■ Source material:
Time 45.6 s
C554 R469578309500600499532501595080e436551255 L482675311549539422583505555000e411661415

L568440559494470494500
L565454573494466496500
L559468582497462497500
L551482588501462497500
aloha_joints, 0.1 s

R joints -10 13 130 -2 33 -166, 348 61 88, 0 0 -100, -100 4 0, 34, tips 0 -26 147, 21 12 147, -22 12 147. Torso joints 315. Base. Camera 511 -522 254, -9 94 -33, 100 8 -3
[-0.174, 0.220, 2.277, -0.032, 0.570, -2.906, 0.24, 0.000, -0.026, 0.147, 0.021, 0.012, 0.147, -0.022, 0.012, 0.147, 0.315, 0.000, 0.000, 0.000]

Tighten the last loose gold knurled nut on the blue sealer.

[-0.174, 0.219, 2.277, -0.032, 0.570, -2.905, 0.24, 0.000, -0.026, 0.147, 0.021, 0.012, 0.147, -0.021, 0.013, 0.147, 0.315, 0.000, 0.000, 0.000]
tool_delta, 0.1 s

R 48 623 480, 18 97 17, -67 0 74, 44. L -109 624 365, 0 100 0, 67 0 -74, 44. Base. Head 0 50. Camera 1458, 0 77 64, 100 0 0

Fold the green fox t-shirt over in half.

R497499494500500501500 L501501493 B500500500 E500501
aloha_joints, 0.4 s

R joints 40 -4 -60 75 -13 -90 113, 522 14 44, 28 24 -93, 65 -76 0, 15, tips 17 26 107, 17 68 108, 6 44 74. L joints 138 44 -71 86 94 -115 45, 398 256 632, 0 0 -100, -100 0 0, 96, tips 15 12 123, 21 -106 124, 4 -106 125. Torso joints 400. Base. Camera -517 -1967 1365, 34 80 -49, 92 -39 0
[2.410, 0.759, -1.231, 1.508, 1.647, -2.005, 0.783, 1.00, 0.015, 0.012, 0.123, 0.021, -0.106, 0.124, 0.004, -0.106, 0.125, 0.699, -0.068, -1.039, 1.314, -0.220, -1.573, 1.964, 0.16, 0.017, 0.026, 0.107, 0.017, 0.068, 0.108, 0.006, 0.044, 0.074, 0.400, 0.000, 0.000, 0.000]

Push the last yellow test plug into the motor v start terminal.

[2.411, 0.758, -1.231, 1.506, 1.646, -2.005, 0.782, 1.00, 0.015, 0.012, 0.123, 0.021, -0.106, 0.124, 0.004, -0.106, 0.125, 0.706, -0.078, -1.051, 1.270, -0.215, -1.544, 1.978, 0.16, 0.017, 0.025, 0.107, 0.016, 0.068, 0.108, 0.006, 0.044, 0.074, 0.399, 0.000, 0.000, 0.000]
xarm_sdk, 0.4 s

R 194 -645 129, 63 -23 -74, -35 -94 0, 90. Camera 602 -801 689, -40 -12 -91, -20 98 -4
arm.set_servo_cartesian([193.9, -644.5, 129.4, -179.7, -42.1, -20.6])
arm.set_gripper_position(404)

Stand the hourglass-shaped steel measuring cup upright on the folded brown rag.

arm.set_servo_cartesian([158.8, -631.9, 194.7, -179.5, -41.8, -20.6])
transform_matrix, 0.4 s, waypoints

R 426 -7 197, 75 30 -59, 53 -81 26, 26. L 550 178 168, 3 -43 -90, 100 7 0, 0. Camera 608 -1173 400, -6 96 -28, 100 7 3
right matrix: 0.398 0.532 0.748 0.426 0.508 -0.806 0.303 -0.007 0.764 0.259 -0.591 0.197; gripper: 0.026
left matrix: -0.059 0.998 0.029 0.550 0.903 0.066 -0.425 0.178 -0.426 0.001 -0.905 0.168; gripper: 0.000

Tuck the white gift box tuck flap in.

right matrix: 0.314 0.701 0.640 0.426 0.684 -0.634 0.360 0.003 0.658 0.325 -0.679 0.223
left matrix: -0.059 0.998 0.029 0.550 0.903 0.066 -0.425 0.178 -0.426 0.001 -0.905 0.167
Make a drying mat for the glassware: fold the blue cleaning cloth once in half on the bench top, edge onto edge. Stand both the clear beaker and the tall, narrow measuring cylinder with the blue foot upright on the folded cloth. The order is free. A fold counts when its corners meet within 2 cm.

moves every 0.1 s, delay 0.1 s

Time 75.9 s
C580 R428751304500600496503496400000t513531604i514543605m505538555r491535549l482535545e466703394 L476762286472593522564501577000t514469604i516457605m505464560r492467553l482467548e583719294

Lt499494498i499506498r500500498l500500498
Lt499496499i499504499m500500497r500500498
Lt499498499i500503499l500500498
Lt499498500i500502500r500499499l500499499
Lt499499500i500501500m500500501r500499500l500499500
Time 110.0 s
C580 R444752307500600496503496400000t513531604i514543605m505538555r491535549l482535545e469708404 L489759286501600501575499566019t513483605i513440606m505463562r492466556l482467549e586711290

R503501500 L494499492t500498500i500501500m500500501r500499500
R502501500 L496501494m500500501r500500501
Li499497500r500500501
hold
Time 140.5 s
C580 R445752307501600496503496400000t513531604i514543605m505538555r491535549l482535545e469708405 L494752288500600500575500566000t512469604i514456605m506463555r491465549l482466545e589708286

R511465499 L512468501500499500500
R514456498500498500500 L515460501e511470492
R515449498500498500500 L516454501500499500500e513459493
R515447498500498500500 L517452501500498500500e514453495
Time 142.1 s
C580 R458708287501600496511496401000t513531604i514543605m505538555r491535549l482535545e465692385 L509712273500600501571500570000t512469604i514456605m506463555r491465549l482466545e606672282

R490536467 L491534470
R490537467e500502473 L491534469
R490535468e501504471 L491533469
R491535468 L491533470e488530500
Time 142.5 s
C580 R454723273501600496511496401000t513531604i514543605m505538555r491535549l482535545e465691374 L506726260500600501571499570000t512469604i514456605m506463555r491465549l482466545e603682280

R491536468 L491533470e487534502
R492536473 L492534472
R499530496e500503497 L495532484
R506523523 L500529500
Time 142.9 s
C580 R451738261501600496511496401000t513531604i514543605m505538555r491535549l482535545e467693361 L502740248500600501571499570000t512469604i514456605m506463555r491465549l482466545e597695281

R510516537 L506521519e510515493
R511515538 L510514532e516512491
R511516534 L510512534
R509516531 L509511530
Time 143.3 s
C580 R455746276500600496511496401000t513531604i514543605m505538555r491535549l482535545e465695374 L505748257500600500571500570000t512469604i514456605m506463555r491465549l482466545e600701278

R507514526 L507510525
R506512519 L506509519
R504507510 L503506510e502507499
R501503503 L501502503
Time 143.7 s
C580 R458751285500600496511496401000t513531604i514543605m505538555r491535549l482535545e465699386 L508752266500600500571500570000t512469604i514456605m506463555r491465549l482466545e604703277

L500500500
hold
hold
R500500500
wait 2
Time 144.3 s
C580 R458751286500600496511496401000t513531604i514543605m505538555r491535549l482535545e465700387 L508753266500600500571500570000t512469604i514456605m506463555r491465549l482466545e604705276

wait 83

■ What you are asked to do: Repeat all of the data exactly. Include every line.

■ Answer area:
Time 45.6 s
C554 R469578309500600499532501595080e436551255 L482675311549539422583505555000e411661415

L568440559494470494500
L565454573494466496500
L559468582497462497500
L551482588501462497500
aloha_joints, 0.1 s

R joints -10 13 130 -2 33 -166, 348 61 88, 0 0 -100, -100 4 0, 34, tips 0 -26 147, 21 12 147, -22 12 147. Torso joints 315. Base. Camera 511 -522 254, -9 94 -33, 100 8 -3
[-0.174, 0.220, 2.277, -0.032, 0.570, -2.906, 0.24, 0.000, -0.026, 0.147, 0.021, 0.012, 0.147, -0.022, 0.012, 0.147, 0.315, 0.000, 0.000, 0.000]

Tighten the last loose gold knurled nut on the blue sealer.

[-0.174, 0.219, 2.277, -0.032, 0.570, -2.905, 0.24, 0.000, -0.026, 0.147, 0.021, 0.012, 0.147, -0.021, 0.013, 0.147, 0.315, 0.000, 0.000, 0.000]
tool_delta, 0.1 s

R 48 623 480, 18 97 17, -67 0 74, 44. L -109 624 365, 0 100 0, 67 0 -74, 44. Base. Head 0 50. Camera 1458, 0 77 64, 100 0 0

Fold the green fox t-shirt over in half.

R497499494500500501500 L501501493 B500500500 E500501
aloha_joints, 0.4 s

R joints 40 -4 -60 75 -13 -90 113, 522 14 44, 28 24 -93, 65 -76 0, 15, tips 17 26 107, 17 68 108, 6 44 74. L joints 138 44 -71 86 94 -115 45, 398 256 632, 0 0 -100, -100 0 0, 96, tips 15 12 123, 21 -106 124, 4 -106 125. Torso joints 400. Base. Camera -517 -1967 1365, 34 80 -49, 92 -39 0
[2.410, 0.759, -1.231, 1.508, 1.647, -2.005, 0.783, 1.00, 0.015, 0.012, 0.123, 0.021, -0.106, 0.124, 0.004, -0.106, 0.125, 0.699, -0.068, -1.039, 1.314, -0.220, -1.573, 1.964, 0.16, 0.017, 0.026, 0.107, 0.017, 0.068, 0.108, 0.006, 0.044, 0.074, 0.400, 0.000, 0.000, 0.000]

Push the last yellow test plug into the motor v start terminal.

[2.411, 0.758, -1.231, 1.506, 1.646, -2.005, 0.782, 1.00, 0.015, 0.012, 0.123, 0.021, -0.106, 0.124, 0.004, -0.106, 0.125, 0.706, -0.078, -1.051, 1.270, -0.215, -1.544, 1.978, 0.16, 0.017, 0.025, 0.107, 0.016, 0.068, 0.108, 0.006, 0.044, 0.074, 0.399, 0.000, 0.000, 0.000]
xarm_sdk, 0.4 s

R 194 -645 129, 63 -23 -74, -35 -94 0, 90. Camera 602 -801 689, -40 -12 -91, -20 98 -4
arm.set_servo_cartesian([193.9, -644.5, 129.4, -179.7, -42.1, -20.6])
arm.set_gripper_position(404)

Stand the hourglass-shaped steel measuring cup upright on the folded brown rag.

arm.set_servo_cartesian([158.8, -631.9, 194.7, -179.5, -41.8, -20.6])
transform_matrix, 0.4 s, waypoints

R 426 -7 197, 75 30 -59, 53 -81 26, 26. L 550 178 168, 3 -43 -90, 100 7 0, 0. Camera 608 -1173 400, -6 96 -28, 100 7 3
right matrix: 0.398 0.532 0.748 0.426 0.508 -0.806 0.303 -0.007 0.764 0.259 -0.591 0.197; gripper: 0.026
left matrix: -0.059 0.998 0.029 0.550 0.903 0.066 -0.425 0.178 -0.426 0.001 -0.905 0.168; gripper: 0.000

Tuck the white gift box tuck flap in.

right matrix: 0.314 0.701 0.640 0.426 0.684 -0.634 0.360 0.003 0.658 0.325 -0.679 0.223
left matrix: -0.059 0.998 0.029 0.550 0.903 0.066 -0.425 0.178 -0.426 0.001 -0.905 0.167
Make a drying mat for the glassware: fold the blue cleaning cloth once in half on the bench top, edge onto edge. Stand both the clear beaker and the tall, narrow measuring cylinder with the blue foot upright on the folded cloth. The order is free. A fold counts when its corners meet within 2 cm.

moves every 0.1 s, delay 0.1 s

Time 75.9 s
C580 R428751304500600496503496400000t513531604i514543605m505538555r491535549l482535545e466703394 L476762286472593522564501577000t514469604i516457605m505464560r492467553l482467548e583719294

Lt499494498i499506498r500500498l500500498
Lt499496499i499504499m500500497r500500498
Lt499498499i500503499l500500498
Lt499498500i500502500r500499499l500499499
Lt499499500i500501500m500500501r500499500l500499500
Time 110.0 s
C580 R444752307500600496503496400000t513531604i514543605m505538555r491535549l482535545e469708404 L489759286501600501575499566019t513483605i513440606m505463562r492466556l482467549e586711290

R503501500 L494499492t500498500i500501500m500500501r500499500
R502501500 L496501494m500500501r500500501
Li499497500r500500501
hold
Time 140.5 s
C580 R445752307501600496503496400000t513531604i514543605m505538555r491535549l482535545e469708405 L494752288500600500575500566000t512469604i514456605m506463555r491465549l482466545e589708286

R511465499 L512468501500499500500
R514456498500498500500 L515460501e511470492
R515449498500498500500 L516454501500499500500e513459493
R515447498500498500500 L517452501500498500500e514453495
Time 142.1 s
C580 R458708287501600496511496401000t513531604i514543605m505538555r491535549l482535545e465692385 L509712273500600501571500570000t512469604i514456605m506463555r491465549l482466545e606672282

R490536467 L491534470
R490537467e500502473 L491534469
R490535468e501504471 L491533469
R491535468 L491533470e488530500
Time 142.5 s
C580 R454723273501600496511496401000t513531604i514543605m505538555r491535549l482535545e465691374 L506726260500600501571499570000t512469604i514456605m506463555r491465549l482466545e603682280

R491536468 L491533470e487534502
R492536473 L492534472
R499530496e500503497 L495532484
R506523523 L500529500
Time 142.9 s
C580 R451738261501600496511496401000t513531604i514543605m505538555r491535549l482535545e467693361 L502740248500600501571499570000t512469604i514456605m506463555r491465549l482466545e597695281

R510516537 L506521519e510515493
R511515538 L510514532e516512491
R511516534 L510512534
R509516531 L509511530
Time 143.3 s
C580 R455746276500600496511496401000t513531604i514543605m505538555r491535549l482535545e465695374 L505748257500600500571500570000t512469604i514456605m506463555r491465549l482466545e600701278

R507514526 L507510525
R506512519 L506509519
R504507510 L503506510e502507499
R501503503 L501502503
Time 143.7 s
C580 R458751285500600496511496401000t513531604i514543605m505538555r491535549l482535545e465699386 L508752266500600500571500570000t512469604i514456605m506463555r491465549l482466545e604703277

L500500500
hold
hold
R500500500
wait 2
Time 144.3 s
C580 R458751286500600496511496401000t513531604i514543605m505538555r491535549l482535545e465700387 L508753266500600500571500570000t512469604i514456605m506463555r491465549l482466545e604705276

wait 83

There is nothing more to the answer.